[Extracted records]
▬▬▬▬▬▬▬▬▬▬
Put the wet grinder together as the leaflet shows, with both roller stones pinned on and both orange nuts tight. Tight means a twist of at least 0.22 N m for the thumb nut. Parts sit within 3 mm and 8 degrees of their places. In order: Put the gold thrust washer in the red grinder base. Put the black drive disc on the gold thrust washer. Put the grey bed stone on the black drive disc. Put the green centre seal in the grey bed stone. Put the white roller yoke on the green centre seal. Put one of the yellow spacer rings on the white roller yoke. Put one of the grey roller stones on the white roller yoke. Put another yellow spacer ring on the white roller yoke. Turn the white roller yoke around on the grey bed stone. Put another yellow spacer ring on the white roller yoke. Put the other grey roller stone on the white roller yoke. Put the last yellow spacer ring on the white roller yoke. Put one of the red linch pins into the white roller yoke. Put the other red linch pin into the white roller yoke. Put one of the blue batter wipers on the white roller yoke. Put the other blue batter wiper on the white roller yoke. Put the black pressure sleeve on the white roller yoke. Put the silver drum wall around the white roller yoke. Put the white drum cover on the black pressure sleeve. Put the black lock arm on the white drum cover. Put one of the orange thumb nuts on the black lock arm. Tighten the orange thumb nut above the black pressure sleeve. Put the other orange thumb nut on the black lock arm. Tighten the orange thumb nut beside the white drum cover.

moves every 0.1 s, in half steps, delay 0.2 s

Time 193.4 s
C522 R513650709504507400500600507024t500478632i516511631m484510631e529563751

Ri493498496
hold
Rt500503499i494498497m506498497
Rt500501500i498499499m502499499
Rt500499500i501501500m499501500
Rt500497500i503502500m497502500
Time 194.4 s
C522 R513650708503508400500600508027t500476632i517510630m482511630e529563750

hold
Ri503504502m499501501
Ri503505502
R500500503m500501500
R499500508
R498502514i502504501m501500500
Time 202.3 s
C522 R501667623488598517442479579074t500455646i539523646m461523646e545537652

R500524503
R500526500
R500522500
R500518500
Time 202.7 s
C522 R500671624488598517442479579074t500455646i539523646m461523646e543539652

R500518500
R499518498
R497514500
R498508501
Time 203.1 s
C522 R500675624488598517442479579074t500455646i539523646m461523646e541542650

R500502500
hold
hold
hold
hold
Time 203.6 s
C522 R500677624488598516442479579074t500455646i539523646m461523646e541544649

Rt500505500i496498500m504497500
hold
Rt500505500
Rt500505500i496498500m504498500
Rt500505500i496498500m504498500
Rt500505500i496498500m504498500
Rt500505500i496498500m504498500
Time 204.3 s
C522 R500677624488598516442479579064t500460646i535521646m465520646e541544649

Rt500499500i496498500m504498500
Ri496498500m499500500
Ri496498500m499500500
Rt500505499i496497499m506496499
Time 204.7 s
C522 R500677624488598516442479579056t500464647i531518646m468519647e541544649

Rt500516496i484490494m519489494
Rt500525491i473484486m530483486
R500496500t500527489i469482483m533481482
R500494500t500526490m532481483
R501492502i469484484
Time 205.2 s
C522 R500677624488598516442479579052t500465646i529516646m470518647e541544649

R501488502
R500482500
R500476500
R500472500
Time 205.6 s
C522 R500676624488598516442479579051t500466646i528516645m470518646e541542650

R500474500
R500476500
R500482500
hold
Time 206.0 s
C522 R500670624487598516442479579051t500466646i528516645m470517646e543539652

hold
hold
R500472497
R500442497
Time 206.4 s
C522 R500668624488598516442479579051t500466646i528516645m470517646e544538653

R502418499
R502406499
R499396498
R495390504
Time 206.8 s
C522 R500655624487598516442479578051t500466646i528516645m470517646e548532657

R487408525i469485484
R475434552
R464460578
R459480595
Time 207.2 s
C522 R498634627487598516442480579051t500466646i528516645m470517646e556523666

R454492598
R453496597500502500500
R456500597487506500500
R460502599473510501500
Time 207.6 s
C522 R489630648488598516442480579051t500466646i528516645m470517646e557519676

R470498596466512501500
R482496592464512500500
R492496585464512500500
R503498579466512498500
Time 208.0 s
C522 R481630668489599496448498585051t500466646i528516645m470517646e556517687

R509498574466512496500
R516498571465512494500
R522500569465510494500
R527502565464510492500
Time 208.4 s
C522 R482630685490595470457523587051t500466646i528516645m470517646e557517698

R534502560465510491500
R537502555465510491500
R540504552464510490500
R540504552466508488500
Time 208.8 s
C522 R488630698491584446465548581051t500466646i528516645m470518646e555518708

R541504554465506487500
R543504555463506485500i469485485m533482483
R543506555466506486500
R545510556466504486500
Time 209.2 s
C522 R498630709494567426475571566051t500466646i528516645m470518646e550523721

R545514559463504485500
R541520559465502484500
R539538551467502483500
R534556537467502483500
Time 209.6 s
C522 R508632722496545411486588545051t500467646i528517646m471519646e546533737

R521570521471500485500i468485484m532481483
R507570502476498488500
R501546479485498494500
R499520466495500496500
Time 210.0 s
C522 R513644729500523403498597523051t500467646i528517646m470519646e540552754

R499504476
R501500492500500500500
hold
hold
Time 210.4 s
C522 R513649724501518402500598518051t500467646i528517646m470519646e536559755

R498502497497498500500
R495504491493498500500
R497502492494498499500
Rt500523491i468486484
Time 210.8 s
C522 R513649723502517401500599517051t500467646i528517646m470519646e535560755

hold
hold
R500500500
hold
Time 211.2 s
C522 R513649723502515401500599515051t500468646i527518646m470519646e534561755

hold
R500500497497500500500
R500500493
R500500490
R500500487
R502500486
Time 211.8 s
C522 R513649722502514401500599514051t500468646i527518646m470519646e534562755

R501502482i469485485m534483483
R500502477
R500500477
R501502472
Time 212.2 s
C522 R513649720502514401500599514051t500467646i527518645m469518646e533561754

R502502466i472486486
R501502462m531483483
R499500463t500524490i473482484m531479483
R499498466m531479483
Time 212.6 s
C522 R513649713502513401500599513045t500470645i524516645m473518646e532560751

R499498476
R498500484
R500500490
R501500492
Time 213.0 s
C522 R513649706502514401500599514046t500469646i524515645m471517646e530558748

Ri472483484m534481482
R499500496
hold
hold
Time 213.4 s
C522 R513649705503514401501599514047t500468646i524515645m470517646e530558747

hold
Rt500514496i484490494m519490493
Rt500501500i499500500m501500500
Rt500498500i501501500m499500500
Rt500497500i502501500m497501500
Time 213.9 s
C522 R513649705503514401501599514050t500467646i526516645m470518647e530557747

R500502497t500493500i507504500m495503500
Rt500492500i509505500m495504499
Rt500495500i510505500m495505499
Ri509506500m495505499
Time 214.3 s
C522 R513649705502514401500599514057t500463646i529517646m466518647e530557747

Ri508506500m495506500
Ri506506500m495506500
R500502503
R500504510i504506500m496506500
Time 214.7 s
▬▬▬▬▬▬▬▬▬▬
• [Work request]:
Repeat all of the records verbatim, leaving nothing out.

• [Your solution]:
Put the wet grinder together as the leaflet shows, with both roller stones pinned on and both orange nuts tight. Tight means a twist of at least 0.22 N m for the thumb nut. Parts sit within 3 mm and 8 degrees of their places. In order: Put the gold thrust washer in the red grinder base. Put the black drive disc on the gold thrust washer. Put the grey bed stone on the black drive disc. Put the green centre seal in the grey bed stone. Put the white roller yoke on the green centre seal. Put one of the yellow spacer rings on the white roller yoke. Put one of the grey roller stones on the white roller yoke. Put another yellow spacer ring on the white roller yoke. Turn the white roller yoke around on the grey bed stone. Put another yellow spacer ring on the white roller yoke. Put the other grey roller stone on the white roller yoke. Put the last yellow spacer ring on the white roller yoke. Put one of the red linch pins into the white roller yoke. Put the other red linch pin into the white roller yoke. Put one of the blue batter wipers on the white roller yoke. Put the other blue batter wiper on the white roller yoke. Put the black pressure sleeve on the white roller yoke. Put the silver drum wall around the white roller yoke. Put the white drum cover on the black pressure sleeve. Put the black lock arm on the white drum cover. Put one of the orange thumb nuts on the black lock arm. Tighten the orange thumb nut above the black pressure sleeve. Put the other orange thumb nut on the black lock arm. Tighten the orange thumb nut beside the white drum cover.

moves every 0.1 s, in half steps, delay 0.2 s

Time 193.4 s
C522 R513650709504507400500600507024t500478632i516511631m484510631e529563751

Ri493498496
hold
Rt500503499i494498497m506498497
Rt500501500i498499499m502499499
Rt500499500i501501500m499501500
Rt500497500i503502500m497502500
Time 194.4 s
C522 R513650708503508400500600508027t500476632i517510630m482511630e529563750

hold
Ri503504502m499501501
Ri503505502
R500500503m500501500
R499500508
R498502514i502504501m501500500
Time 202.3 s
C522 R501667623488598517442479579074t500455646i539523646m461523646e545537652

R500524503
R500526500
R500522500
R500518500
Time 202.7 s
C522 R500671624488598517442479579074t500455646i539523646m461523646e543539652

R500518500
R499518498
R497514500
R498508501
Time 203.1 s
C522 R500675624488598517442479579074t500455646i539523646m461523646e541542650

R500502500
hold
hold
hold
hold
Time 203.6 s
C522 R500677624488598516442479579074t500455646i539523646m461523646e541544649

Rt500505500i496498500m504497500
hold
Rt500505500
Rt500505500i496498500m504498500
Rt500505500i496498500m504498500
Rt500505500i496498500m504498500
Rt500505500i496498500m504498500
Time 204.3 s
C522 R500677624488598516442479579064t500460646i535521646m465520646e541544649

Rt500499500i496498500m504498500
Ri496498500m499500500
Ri496498500m499500500
Rt500505499i496497499m506496499
Time 204.7 s
C522 R500677624488598516442479579056t500464647i531518646m468519647e541544649

Rt500516496i484490494m519489494
Rt500525491i473484486m530483486
R500496500t500527489i469482483m533481482
R500494500t500526490m532481483
R501492502i469484484
Time 205.2 s
C522 R500677624488598516442479579052t500465646i529516646m470518647e541544649

R501488502
R500482500
R500476500
R500472500
Time 205.6 s
C522 R500676624488598516442479579051t500466646i528516645m470518646e541542650

R500474500
R500476500
R500482500
hold
Time 206.0 s
C522 R500670624487598516442479579051t500466646i528516645m470517646e543539652

hold
hold
R500472497
R500442497
Time 206.4 s
C522 R500668624488598516442479579051t500466646i528516645m470517646e544538653

R502418499
R502406499
R499396498
R495390504
Time 206.8 s
C522 R500655624487598516442479578051t500466646i528516645m470517646e548532657

R487408525i469485484
R475434552
R464460578
R459480595
Time 207.2 s
C522 R498634627487598516442480579051t500466646i528516645m470517646e556523666

R454492598
R453496597500502500500
R456500597487506500500
R460502599473510501500
Time 207.6 s
C522 R489630648488598516442480579051t500466646i528516645m470517646e557519676

R470498596466512501500
R482496592464512500500
R492496585464512500500
R503498579466512498500
Time 208.0 s
C522 R481630668489599496448498585051t500466646i528516645m470517646e556517687

R509498574466512496500
R516498571465512494500
R522500569465510494500
R527502565464510492500
Time 208.4 s
C522 R482630685490595470457523587051t500466646i528516645m470517646e557517698

R534502560465510491500
R537502555465510491500
R540504552464510490500
R540504552466508488500
Time 208.8 s
C522 R488630698491584446465548581051t500466646i528516645m470518646e555518708

R541504554465506487500
R543504555463506485500i469485485m533482483
R543506555466506486500
R545510556466504486500
Time 209.2 s
C522 R498630709494567426475571566051t500466646i528516645m470518646e550523721

R545514559463504485500
R541520559465502484500
R539538551467502483500
R534556537467502483500
Time 209.6 s
C522 R508632722496545411486588545051t500467646i528517646m471519646e546533737

R521570521471500485500i468485484m532481483
R507570502476498488500
R501546479485498494500
R499520466495500496500
Time 210.0 s
C522 R513644729500523403498597523051t500467646i528517646m470519646e540552754

R499504476
R501500492500500500500
hold
hold
Time 210.4 s
C522 R513649724501518402500598518051t500467646i528517646m470519646e536559755

R498502497497498500500
R495504491493498500500
R497502492494498499500
Rt500523491i468486484
Time 210.8 s
C522 R513649723502517401500599517051t500467646i528517646m470519646e535560755

hold
hold
R500500500
hold
Time 211.2 s
C522 R513649723502515401500599515051t500468646i527518646m470519646e534561755

hold
R500500497497500500500
R500500493
R500500490
R500500487
R502500486
Time 211.8 s
C522 R513649722502514401500599514051t500468646i527518646m470519646e534562755

R501502482i469485485m534483483
R500502477
R500500477
R501502472
Time 212.2 s
C522 R513649720502514401500599514051t500467646i527518645m469518646e533561754

R502502466i472486486
R501502462m531483483
R499500463t500524490i473482484m531479483
R499498466m531479483
Time 212.6 s
C522 R513649713502513401500599513045t500470645i524516645m473518646e532560751

R499498476
R498500484
R500500490
R501500492
Time 213.0 s
C522 R513649706502514401500599514046t500469646i524515645m471517646e530558748

Ri472483484m534481482
R499500496
hold
hold
Time 213.4 s
C522 R513649705503514401501599514047t500468646i524515645m470517646e530558747

hold
Rt500514496i484490494m519490493
Rt500501500i499500500m501500500
Rt500498500i501501500m499500500
Rt500497500i502501500m497501500
Time 213.9 s
C522 R513649705503514401501599514050t500467646i526516645m470518647e530557747

R500502497t500493500i507504500m495503500
Rt500492500i509505500m495504499
Rt500495500i510505500m495505499
Ri509506500m495505499
Time 214.3 s
C522 R513649705502514401500599514057t500463646i529517646m466518647e530557747

Ri508506500m495506500
Ri506506500m495506500
R500502503
R500504510i504506500m496506500
Time 214.7 s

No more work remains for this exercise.